Administration to Fight Assad Gas Attacks with Diplomacy, Beano

WASHINGTON — Under mounting pressure to intervene in the two-year-old Syrian civil war, the Obama administration today announced that it will “act preemptively” to stop Syrian president Bashir al -Assad from “terrorizing his citizens with any more gas attacks.” The plan–which has reportedly been in the works for months–will involve “strategic diplomatic maneuvers” and will also afford all Syrians with a lifetime supply of Beano, the popular anti-gas dietary aide.

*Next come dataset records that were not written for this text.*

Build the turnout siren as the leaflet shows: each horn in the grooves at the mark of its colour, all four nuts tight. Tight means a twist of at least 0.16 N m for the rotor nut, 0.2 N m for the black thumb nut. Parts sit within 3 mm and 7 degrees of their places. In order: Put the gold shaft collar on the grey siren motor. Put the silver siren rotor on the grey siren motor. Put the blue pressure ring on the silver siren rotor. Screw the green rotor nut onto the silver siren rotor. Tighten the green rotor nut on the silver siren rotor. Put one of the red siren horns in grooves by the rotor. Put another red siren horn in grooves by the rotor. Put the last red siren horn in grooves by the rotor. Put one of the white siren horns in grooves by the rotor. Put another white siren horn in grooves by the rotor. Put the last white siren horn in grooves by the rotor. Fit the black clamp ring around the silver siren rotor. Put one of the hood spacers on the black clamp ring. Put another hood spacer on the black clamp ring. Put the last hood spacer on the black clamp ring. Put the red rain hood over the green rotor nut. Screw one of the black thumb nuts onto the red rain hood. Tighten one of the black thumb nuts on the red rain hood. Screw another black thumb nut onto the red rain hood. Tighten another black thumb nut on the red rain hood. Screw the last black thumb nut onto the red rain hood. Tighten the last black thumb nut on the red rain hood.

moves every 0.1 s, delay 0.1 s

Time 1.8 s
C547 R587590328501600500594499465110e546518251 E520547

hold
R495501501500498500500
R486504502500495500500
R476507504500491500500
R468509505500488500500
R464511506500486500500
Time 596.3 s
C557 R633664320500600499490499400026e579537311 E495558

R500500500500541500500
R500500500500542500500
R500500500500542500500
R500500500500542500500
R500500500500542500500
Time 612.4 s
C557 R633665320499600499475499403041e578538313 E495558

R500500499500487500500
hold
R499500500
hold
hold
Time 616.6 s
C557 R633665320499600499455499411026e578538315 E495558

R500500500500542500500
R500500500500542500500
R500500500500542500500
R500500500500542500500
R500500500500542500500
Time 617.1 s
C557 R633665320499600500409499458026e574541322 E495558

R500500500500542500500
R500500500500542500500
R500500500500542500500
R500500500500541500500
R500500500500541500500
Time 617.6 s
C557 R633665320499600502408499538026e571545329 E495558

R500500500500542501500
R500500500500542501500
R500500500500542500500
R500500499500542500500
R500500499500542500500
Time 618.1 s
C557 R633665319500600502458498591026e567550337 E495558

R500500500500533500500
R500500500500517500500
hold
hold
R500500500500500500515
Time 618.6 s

White House Press Secretary Jay Carney said that the president “recognizes the US can wait no longer to act” in defense of innocent Syrians. “We’re now confident that the reports are accurate,” Carney said. “Assad has been slaughtering his people with gas, and the time has come to stop it.”

Carney said that a military intervention seemed “imprudent at this time,” however, despite reports that as many as 755 Syrians were killed by a nerve gas attack carried out by government forces on Wednesday. “Our intelligence indicates that Assad’s devastating gas attacks can be best combatted with a healthy dose of Beano, which we’re told can be a real life-saver when it comes to these things.”

When pressed by reporters, who called the plan “insufficient” and “moronic,” Carney complained that “everyone’s been telling [them] to do something–well, here it is.”

Indeed, many observers have accused the administration of dragging their feet and breaking promises regarding the Syrian turmoil. Earlier this year, the Obama administration indicated that the use of chemical weapons by the Syrian government would constitute a “red line,” the crossing of which would ostensibly trigger US intervention in the conflict. Since then, however, the administration has refused to act, even as evidence mounts that President al-Assad’s forces have attacked citizens with nerve gas on numerous occasions, perhaps killing thousands of Syrians.

Carney shrugged off suggestions that Beano, while useful for bloating and nasty farting spells, would prove ineffective against nerve gas. “Do me a favor and look at their slogan,” Carney said. “Beano before, and there’ll be no gas.’”

“I think that says it all,” Carney said.